O Rio continua lindo?
Por Francisco Frassales Cartaxo – Na saída do prédio onde estamos hospedados, o porteiro nos alertou “cuidado com o celular, só carregue uma bolsinha, assim colada ao corpo, escondida debaixo da blusa”, disse, fazendo o gesto, dirigindo-se à minha esposa, “o Rio anda muito violento”. Justo nessa hora, fui abordado por um pedinte com olhos e entonação de faminto… Aí o porteiro sussurrou “não pare, não dê nada, não puxe conversa… nunca se sabe, nunca se sabe”. Essa foi a primeira orientação recebida, ao sair do edifício na rua Hilário de Gouveia, cem metros da Avenida Atlântica, dois dias antes da queima dos fogos na praia.

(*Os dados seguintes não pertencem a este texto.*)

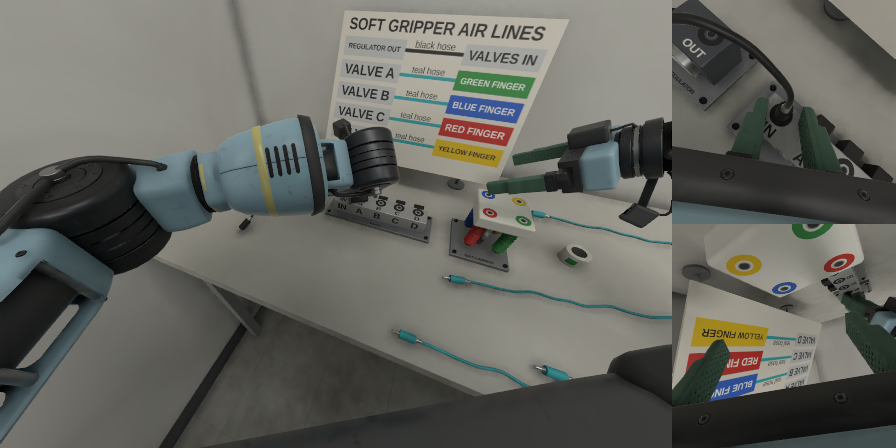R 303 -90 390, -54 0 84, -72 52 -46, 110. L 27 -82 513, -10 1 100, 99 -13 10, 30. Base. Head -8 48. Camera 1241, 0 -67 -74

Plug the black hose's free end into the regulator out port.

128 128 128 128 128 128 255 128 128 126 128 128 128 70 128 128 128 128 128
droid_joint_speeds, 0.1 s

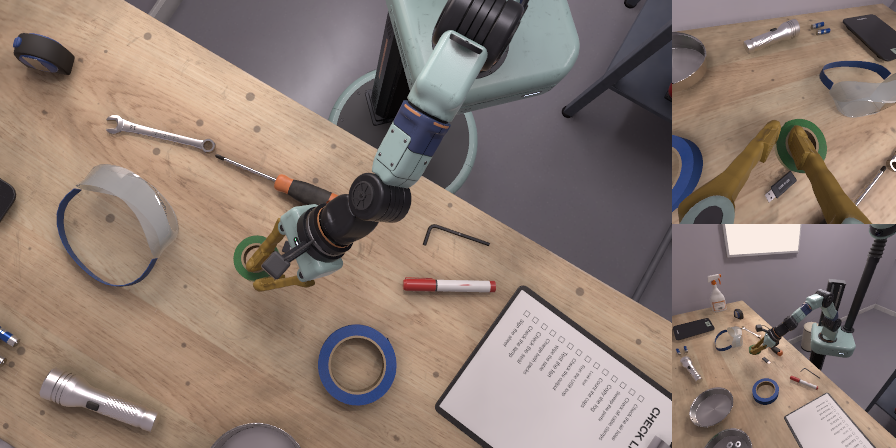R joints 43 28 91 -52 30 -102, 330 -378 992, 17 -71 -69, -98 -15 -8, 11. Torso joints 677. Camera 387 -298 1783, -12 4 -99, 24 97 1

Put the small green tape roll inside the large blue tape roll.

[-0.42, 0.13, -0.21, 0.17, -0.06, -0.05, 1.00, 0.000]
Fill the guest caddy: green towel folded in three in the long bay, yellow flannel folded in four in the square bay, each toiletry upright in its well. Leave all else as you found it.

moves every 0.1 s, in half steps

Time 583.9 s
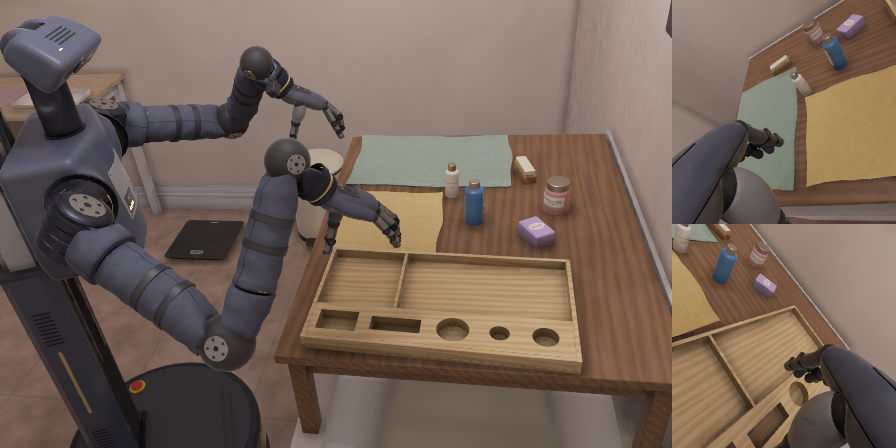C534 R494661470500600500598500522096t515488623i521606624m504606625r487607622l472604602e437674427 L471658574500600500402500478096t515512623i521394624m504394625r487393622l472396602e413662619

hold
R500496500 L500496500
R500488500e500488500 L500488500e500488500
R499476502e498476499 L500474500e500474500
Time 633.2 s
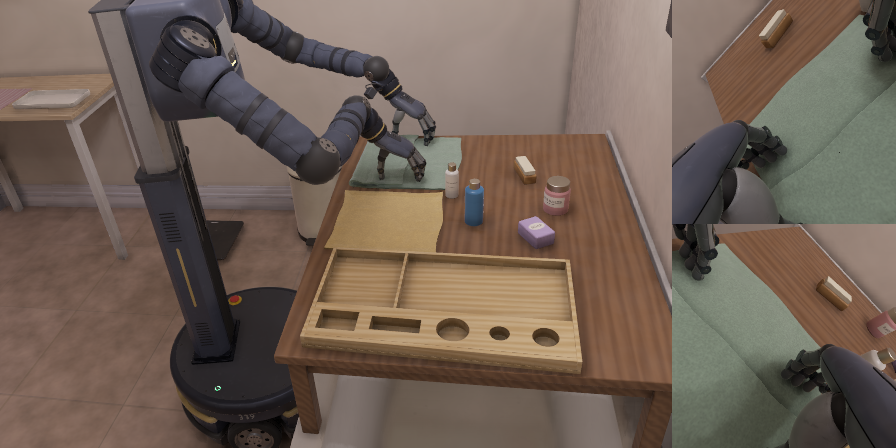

Outras foram dadas no mesmo diapasão.
No dia anterior, ouvimos: “Neste período de festa santo nenhum nos protege”, lamentara o taxista no percurso Galeão-Copacabana. Célia Maria, aqui nascida, a recordar seus tempos de menina, dialoga com o motorista, já agora despido do formalismo profissional. Ouvido atento, eu me deslumbro com a variada paisagem natural de morros e serras, acariciados pelas nuvens. Que contraste com a presença do homem e sua nefasta agressão à natureza exposta no chocante fosso das desigualdades sociais! Moço, já passamos pela favela dos Macacos? Aquela ali, aponta ele.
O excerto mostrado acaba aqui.